The law does not permit workers to form or join unions. The law does not prohibit strikes in the private sector, but it allows an employer to suspend an employee for striking. The labor code forbids strikes by public sector employees, security guards, and migrant workers. There is no right to collective bargaining. In the private sector, individual employment contracts must be approved by and registered with the Ministry of Labor. The labor code does not apply to public servants or domestic and agricultural workers. At the request of an employer, the government may cancel the work permit of and deport for up to one year any foreign worker for unexcused absences over seven days or for participating in a strike.

No unions existed in the country. The government granted some professional associations with majority citizen membership a limited ability to raise work-related issues, to petition the government for redress, and to file grievances with the government. These organizations were required to receive government approval for international affiliations and travel. Foreign workers may belong to these professional associations; however, they do not have voting rights and cannot serve on the organizations’ boards.

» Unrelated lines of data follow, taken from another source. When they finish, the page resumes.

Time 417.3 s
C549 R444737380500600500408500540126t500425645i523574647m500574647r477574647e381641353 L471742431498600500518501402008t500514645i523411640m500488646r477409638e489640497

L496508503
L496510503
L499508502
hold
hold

Private sector employees may file collective employment dispute complaints with the Ministry of Labor, which acts as mediator between the parties under the labor law. Employees may file unresolved disputes with the labor court system, which are in turn forwarded to the conciliation council. In practice most cases were resolved through direct negotiation. All foreign workers have the right to lodge labor-related grievances with the Ministry of Labor. The ministry sometimes intervened in disputes and helped negotiate a private settlement. Public sector employees may file an administrative grievance or a case in the civil courts to address a labor-related dispute or complaint. There was no publicly available information on cases filed.

Protests and strikes take place, most of them illegal. Most worker protests were related to unpaid wages and hazardous or abusive working conditions. The government generally did not punish workers for nonviolent protests or strikes, but it did disperse such protests.

The law prohibits all forms of forced or compulsory labor; however, the government did not effectively enforce the law, and such practices occurred, predominantly involving migrant workers from South and East Asia employed in construction or domestic work.

Migrant workers were subject to forced labor. Employers routinely held employees’ passports, thus restricting their freedom of movement. While employer passport retention is illegal, few laborers filed complaints. Migrant workers also were subject to nonpayment of wages, threats, and physical or sexual abuse. Upon arrival to the country, some foreign workers signed contracts that had lower salaries or involved a different type of work than what was stated in contracts signed in their country of origin, a practice known as “contract switching.” There were reports that some female migrant workers were forced into prostitution.

Some noncitizen domestic and agricultural workers were subject to unpaid labor to repay their employers for hiring expenses, often in the form of forced labor. In most of these cases, workers paid recruitment fees in their country of origin and were responsible for repaying them once beginning work. In some cases, employers withheld payment while workers “repaid” expenses incurred by employers to sponsor the worker; some employers did not pay workers even after these debts were repaid. In other cases, workers who had taken out a loan to pay labor recruiting fees in their home countries arrived in destination countries and spent most or all of their salaries trying to pay either the labor recruiters or loan sharks back, at times trapped in unpleasant or exploitative work environments because of the incumbent debt.